Since Viner was obviously convinced that capitalist practices were fairly well defined even in the Middle Ages, he tangles with the theory promulgated by Max Weber and R. H. Tawney that it was Calvinism that set the spirit of capitalism going. When Venetians and Genoans began adventuring on the Mediterranean after the Saracen enemies of Christianity had been pushed back, the spirit of trade quickly moved over the passes from Italy to South Germany. Banking was elaborated in South Germany. All of this happened before the time of the Protestant Reformation.
To believe that the “geist” of capitalism originated in Calvin’s Geneva or John Knox’s Scotland ignores some palpable geographic facts. As Viner says:
the prosperity of Holland in the seventeenth century aroused the interest of writers in other countries, and various explanations were offered. Sir William Temple singled out for emphasis the industry and thrift of the Dutch, but attributed most “national customs” to “unseen, or unobserved natural causes or necessities.” The only characteristics of this kind which he identified in the Dutch case were poverty in natural resources and density of population. He makes no mention of a religious factor. Some time before 1618, Sir Walter Raleigh singled out Holland, together with the Hanse towns and Denmark, as countries which surpassed England in commerce. He does not mention that all these countries were Protestant . . . .
Sir Josiah Child attributed the superiority of the Dutch in trade to a wide range of customs, institutions, and patterns of economic behavior and laws. His only reference to a religious factor is his inclusion of “toleration of different opinions in matters of religion” as contributing to Dutch prosperity by attracting to Holland industrious and rich dissenters from other countries.
There is only an incidental reason to connect religion with the rise of capitalism in anything Sir William Temple and Sir Walter Raleigh or Josiah Child noticed in Holland. What stands out is the fact that the Dutch government was willing to leave people alone. In short, laissez faire.
A better title to the incomplete Viner book would have been Human Nature and Economic Society. The church fathers and scholastics quoted by Viner were reasonable men who knew that alms would be forthcoming out of a plenty that would still allow scope for individual pleasure. We are less generous in our understanding of human nature today than was the case before we began to legislate welfare by compulsion. No compulsion was necessary to provide education in Britain or America in the eighteenth and nineteenth centuries. Schools were built and maintained by churches and private associations. More hospitals were built in England before the days of compulsory health services.
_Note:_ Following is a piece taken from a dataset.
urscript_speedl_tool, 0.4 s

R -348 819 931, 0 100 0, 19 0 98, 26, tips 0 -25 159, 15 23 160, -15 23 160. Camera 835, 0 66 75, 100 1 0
After the common sense of Viner’s early chapters about the church fathers, I had looked forward to reading the fourth chapter on Max Weber and the thesis that capitalism had been particularly fostered by the “Puritan ethic.” But the chapter is so clogged with unfamiliar names (Bishop Herbert Thorndike, Sir Peter Pett, Robert Robinson, Charles Davenant, C. Weiss, Israel Worsley, to cite a few) that it is almost impossible to follow the tangential arguments. One has to hold fast to the proposition that Weber’s thesis applies only to “the ascetic types of Protestantism.” Weber’s “silent” omission of Geneva (Calvin’s city) and Scotland (John Knox’s territory) from the list of the “ascetics” was, says Viner, “not inadvertent.” The spirit of capitalism was not equally present in all Calvinist countries. Contrariwise, it was often present in Catholic countries. Things depended on human nature acting on local traditions. Neither Weber in Germany nor R. H. Tawney in England had a “lock” on any all-inclusive law.